Não se pode observar e verificar a coragem da mesma maneira que se observa e verifica o salto
quântico de um elétron ou o fenômeno de atração dos corpos. Entretanto, ainda assim há uma
objetividade na moralidade, o que será exposto adiante.
Antes de definir o modelo contemporâneo de ética das virtudes, faz-se necessária uma
breve caracterização do modelo aristotélico encontrado na Ética Nicomaquéia. Para Aristóteles
há dois campos do conhecimento: o campo do universal e necessário e o campo do particular e
contingente. Este é o âmbito prático, da ética e da política; aquele é o âmbito da teoria, das
ciências matemáticas, por exemplo. O campo do particular e contingente, onde se dão as relações
éticas, pode ser caracterizado como aquilo que acontece no mais das vezes, o que evidencia certa
inexatidão da ética.
Para Aristóteles a virtude pertence ao gênero da disposição e sua espécie é a mediania. É
uma disposição para agir de determinada maneira, essa maneira é a mediedade (ou mediania)

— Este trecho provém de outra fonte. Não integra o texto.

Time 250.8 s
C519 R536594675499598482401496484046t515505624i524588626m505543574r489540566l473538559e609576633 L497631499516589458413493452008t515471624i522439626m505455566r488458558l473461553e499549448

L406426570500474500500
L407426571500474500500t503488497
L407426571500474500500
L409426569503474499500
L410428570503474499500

com relação ao agente. Um agente livre possui o princípio motor de seus movimentos e conhece
as circunstâncias do seu agir.
A mediedade é o justo meio-termo entre a falta e o excesso em relação ao agente e, ou,
ao objeto, como no caso da coragem: o excesso é chamado de temeridade e a falta, covardia. Em
uma guerra, em algumas situações é corajoso avançar, em outras, recuar. Isso acentua, também, o
caráter particular e contingente da ética.

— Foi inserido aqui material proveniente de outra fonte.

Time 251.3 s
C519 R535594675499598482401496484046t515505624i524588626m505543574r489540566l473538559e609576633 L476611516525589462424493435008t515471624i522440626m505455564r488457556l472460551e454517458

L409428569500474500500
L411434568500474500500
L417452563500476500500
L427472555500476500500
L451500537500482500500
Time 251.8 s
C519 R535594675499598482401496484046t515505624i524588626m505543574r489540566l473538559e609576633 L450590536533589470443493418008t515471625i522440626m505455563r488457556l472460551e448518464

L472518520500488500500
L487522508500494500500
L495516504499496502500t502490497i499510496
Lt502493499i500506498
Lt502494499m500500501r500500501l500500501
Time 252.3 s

É a partir da ação que se adquire uma disposição para agir virtuosamente. A ação gera um
hábito, que gera uma disposição, que forja um caráter, que gera a virtude, a ação é condição de
possibilidade da virtude e a virtude orienta a ação. O agente virtuoso possui uma estrutura
apetitiva e desiderativa capaz de ouvir a razão, a maneira que um filho ouve um pai. O agir
virtuoso deriva também da educação dos desejos e apetites.

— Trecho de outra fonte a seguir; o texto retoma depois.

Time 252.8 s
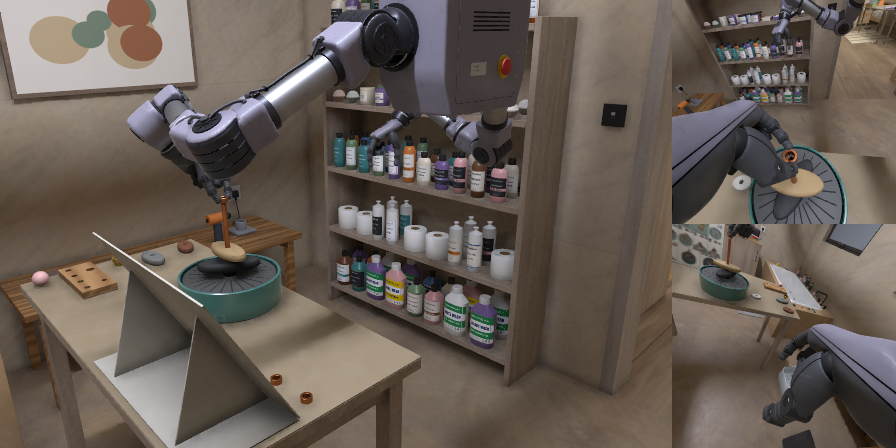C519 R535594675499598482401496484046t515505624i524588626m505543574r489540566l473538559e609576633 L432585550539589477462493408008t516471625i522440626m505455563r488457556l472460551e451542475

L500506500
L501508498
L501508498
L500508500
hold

Mais dois conceitos importantes no modelo aristotélico são a deliberação e escolha
deliberada. A deliberação consiste em pesar razões para agir em determinada situação, como no
caso da guerra, o agente delibera se deve avançar ou recuar. Ele então pesa as razões para agir
naquela situação e se decide, dadas as circunstâncias. O fruto da sua escolha é a escolha
deliberada, e esta é idêntica à ação e à mediania. Faz-se necessário salientar que o que
caracteriza, também, a ação livre é a potência dos contrários, que consiste em poder escolher
entre uma ação e seu contrário ou entre agir e não agir.